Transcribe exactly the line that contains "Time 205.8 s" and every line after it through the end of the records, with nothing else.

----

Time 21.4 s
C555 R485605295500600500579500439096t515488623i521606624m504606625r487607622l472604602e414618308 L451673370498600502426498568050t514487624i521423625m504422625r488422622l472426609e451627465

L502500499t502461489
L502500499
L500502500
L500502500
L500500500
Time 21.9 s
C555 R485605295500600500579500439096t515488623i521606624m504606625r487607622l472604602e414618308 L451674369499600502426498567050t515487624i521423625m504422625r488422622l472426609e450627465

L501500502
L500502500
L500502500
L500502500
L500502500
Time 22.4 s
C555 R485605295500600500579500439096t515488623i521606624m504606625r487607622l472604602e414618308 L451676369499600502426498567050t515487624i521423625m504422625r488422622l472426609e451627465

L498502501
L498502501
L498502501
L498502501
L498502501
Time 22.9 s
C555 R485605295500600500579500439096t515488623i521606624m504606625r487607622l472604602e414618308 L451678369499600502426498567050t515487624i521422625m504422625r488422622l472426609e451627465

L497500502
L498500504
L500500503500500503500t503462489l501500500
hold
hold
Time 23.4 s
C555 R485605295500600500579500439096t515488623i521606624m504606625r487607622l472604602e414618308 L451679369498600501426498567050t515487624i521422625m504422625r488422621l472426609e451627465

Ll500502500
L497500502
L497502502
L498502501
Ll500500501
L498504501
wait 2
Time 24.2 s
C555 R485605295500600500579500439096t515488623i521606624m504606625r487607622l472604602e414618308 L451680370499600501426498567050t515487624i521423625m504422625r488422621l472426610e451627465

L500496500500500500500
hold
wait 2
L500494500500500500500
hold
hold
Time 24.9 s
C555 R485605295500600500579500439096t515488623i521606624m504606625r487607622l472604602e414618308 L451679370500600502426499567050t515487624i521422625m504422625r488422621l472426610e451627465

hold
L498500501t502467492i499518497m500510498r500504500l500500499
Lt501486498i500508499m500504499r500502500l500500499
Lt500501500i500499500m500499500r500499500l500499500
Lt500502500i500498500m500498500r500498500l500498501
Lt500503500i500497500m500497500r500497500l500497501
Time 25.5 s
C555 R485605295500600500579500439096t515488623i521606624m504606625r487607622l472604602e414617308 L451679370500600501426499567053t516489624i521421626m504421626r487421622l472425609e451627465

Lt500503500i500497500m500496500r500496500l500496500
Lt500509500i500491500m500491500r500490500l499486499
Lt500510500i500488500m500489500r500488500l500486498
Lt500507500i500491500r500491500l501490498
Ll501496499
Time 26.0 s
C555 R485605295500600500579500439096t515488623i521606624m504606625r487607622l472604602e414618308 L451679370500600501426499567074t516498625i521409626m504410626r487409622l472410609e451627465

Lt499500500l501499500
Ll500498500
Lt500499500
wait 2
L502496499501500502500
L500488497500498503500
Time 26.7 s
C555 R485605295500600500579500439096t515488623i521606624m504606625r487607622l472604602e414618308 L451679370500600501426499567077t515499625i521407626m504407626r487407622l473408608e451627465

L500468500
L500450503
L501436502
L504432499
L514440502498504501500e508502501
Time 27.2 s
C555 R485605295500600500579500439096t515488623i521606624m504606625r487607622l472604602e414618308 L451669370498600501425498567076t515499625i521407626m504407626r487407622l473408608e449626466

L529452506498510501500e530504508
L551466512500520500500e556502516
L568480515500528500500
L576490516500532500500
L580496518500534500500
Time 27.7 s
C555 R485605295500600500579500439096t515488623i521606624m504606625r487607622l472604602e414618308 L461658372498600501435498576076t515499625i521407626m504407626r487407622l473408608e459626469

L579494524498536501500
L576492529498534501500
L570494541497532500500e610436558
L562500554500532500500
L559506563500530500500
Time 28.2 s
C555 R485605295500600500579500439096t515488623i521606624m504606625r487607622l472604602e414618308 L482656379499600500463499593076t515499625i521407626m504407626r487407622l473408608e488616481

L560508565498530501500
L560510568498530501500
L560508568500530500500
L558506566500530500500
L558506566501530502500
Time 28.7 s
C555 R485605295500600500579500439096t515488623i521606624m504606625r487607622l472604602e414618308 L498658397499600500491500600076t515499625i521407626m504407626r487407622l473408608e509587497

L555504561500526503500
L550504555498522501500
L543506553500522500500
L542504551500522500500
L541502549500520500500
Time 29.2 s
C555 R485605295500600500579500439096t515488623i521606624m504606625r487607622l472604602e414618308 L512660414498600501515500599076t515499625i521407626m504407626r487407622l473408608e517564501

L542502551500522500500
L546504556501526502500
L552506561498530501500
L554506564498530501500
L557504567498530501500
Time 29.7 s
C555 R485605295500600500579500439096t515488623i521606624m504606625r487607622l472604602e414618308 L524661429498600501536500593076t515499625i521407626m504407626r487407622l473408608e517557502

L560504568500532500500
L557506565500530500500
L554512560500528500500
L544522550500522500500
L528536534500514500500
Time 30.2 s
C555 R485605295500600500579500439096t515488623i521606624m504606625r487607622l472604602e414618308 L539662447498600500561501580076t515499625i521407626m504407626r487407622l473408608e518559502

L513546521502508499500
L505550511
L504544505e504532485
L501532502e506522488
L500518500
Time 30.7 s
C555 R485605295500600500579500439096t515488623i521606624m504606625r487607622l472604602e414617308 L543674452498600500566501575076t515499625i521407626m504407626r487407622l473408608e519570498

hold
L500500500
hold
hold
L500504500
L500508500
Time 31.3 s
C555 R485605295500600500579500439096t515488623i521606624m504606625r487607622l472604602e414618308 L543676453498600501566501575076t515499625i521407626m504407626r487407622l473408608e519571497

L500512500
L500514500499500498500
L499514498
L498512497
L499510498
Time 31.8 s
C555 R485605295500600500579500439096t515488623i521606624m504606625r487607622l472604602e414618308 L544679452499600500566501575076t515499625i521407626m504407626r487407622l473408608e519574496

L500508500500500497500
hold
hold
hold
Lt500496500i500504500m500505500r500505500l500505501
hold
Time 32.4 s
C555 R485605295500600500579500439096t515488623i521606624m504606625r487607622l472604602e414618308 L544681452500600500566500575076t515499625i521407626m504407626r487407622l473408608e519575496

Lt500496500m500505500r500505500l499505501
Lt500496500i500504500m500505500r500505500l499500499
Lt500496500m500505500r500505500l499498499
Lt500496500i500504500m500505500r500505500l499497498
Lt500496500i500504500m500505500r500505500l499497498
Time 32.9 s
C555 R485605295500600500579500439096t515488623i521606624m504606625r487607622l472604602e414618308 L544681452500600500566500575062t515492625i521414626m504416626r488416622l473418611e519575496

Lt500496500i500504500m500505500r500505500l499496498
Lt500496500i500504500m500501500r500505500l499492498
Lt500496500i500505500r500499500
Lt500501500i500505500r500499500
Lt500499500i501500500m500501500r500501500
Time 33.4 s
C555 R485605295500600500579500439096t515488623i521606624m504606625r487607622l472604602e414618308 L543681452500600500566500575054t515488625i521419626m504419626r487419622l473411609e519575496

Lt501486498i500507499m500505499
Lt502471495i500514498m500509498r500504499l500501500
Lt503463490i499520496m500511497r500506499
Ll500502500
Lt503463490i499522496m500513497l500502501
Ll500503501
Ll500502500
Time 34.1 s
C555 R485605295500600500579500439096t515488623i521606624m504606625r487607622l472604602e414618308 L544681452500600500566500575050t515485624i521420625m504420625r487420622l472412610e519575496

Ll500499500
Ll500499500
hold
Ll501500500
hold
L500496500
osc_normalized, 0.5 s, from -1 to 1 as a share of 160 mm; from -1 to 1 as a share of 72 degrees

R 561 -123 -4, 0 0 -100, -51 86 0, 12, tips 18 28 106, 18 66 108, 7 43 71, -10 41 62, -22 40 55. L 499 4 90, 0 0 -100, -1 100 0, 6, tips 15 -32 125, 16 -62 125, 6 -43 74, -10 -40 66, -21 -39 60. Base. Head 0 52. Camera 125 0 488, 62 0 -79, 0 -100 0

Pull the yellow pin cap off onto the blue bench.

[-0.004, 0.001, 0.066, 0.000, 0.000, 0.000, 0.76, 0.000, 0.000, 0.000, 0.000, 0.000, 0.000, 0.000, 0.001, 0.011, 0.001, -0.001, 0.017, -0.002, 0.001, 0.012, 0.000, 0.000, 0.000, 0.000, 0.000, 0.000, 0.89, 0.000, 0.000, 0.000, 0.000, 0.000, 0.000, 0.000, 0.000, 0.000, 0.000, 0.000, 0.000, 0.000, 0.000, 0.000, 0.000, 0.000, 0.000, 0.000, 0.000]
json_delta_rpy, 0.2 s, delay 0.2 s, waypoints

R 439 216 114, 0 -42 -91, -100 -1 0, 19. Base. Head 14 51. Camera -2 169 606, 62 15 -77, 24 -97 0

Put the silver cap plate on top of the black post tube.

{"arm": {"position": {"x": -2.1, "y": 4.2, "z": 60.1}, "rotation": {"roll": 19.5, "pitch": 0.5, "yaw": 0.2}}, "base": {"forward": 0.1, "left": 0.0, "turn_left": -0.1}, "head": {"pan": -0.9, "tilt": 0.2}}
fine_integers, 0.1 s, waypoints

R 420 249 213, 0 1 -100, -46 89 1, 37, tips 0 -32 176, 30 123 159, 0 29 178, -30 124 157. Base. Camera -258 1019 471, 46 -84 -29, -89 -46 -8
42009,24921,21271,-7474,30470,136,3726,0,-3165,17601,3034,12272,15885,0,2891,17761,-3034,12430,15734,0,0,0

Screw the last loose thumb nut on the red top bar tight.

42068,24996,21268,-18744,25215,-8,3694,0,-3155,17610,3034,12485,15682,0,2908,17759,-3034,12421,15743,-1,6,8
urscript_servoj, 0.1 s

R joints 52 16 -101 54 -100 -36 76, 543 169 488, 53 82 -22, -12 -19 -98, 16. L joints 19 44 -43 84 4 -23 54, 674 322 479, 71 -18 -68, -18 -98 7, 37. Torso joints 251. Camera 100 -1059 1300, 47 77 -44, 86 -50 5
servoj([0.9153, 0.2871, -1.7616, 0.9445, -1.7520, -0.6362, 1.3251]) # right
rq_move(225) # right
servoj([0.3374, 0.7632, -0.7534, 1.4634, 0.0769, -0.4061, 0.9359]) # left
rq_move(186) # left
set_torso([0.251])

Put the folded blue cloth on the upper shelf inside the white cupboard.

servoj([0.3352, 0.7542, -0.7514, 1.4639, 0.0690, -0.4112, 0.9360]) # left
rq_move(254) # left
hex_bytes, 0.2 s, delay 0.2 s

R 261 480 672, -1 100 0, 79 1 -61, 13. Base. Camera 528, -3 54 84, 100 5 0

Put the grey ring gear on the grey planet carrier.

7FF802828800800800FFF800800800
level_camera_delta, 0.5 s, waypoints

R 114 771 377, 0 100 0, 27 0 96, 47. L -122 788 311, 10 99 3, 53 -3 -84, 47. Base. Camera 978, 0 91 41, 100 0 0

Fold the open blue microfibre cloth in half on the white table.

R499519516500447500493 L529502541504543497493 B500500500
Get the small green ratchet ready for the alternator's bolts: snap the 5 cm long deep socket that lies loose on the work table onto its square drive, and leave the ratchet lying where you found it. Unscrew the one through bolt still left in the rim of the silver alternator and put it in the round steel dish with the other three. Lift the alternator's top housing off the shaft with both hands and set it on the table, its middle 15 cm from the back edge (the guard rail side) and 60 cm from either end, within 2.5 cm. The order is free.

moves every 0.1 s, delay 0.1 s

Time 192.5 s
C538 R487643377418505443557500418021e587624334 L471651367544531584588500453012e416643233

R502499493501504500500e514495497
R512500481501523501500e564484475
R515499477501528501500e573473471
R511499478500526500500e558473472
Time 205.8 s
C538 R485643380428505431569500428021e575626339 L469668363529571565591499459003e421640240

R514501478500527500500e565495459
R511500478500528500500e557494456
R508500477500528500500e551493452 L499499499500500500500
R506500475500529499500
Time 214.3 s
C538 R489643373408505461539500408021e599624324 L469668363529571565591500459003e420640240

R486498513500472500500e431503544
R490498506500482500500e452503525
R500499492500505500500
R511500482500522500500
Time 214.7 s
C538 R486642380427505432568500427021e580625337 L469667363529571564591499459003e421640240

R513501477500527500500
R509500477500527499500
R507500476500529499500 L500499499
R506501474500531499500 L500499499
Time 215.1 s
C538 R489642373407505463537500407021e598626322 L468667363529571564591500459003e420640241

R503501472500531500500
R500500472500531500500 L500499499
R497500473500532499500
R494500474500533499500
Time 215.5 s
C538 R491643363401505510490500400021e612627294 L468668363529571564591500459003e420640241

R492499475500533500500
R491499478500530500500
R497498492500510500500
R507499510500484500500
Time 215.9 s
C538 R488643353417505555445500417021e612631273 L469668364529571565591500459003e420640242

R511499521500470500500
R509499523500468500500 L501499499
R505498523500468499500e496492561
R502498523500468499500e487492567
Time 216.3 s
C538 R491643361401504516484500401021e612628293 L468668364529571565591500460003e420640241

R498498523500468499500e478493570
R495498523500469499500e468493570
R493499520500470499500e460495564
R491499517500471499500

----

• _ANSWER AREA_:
Time 205.8 s
C538 R485643380428505431569500428021e575626339 L469668363529571565591499459003e421640240

R514501478500527500500e565495459
R511500478500528500500e557494456
R508500477500528500500e551493452 L499499499500500500500
R506500475500529499500
Time 214.3 s
C538 R489643373408505461539500408021e599624324 L469668363529571565591500459003e420640240

R486498513500472500500e431503544
R490498506500482500500e452503525
R500499492500505500500
R511500482500522500500
Time 214.7 s
C538 R486642380427505432568500427021e580625337 L469667363529571564591499459003e421640240

R513501477500527500500
R509500477500527499500
R507500476500529499500 L500499499
R506501474500531499500 L500499499
Time 215.1 s
C538 R489642373407505463537500407021e598626322 L468667363529571564591500459003e420640241

R503501472500531500500
R500500472500531500500 L500499499
R497500473500532499500
R494500474500533499500
Time 215.5 s
C538 R491643363401505510490500400021e612627294 L468668363529571564591500459003e420640241

R492499475500533500500
R491499478500530500500
R497498492500510500500
R507499510500484500500
Time 215.9 s
C538 R488643353417505555445500417021e612631273 L469668364529571565591500459003e420640242

R511499521500470500500
R509499523500468500500 L501499499
R505498523500468499500e496492561
R502498523500468499500e487492567
Time 216.3 s
C538 R491643361401504516484500401021e612628293 L468668364529571565591500460003e420640241

R498498523500468499500e478493570
R495498523500469499500e468493570
R493499520500470499500e460495564
R491499517500471499500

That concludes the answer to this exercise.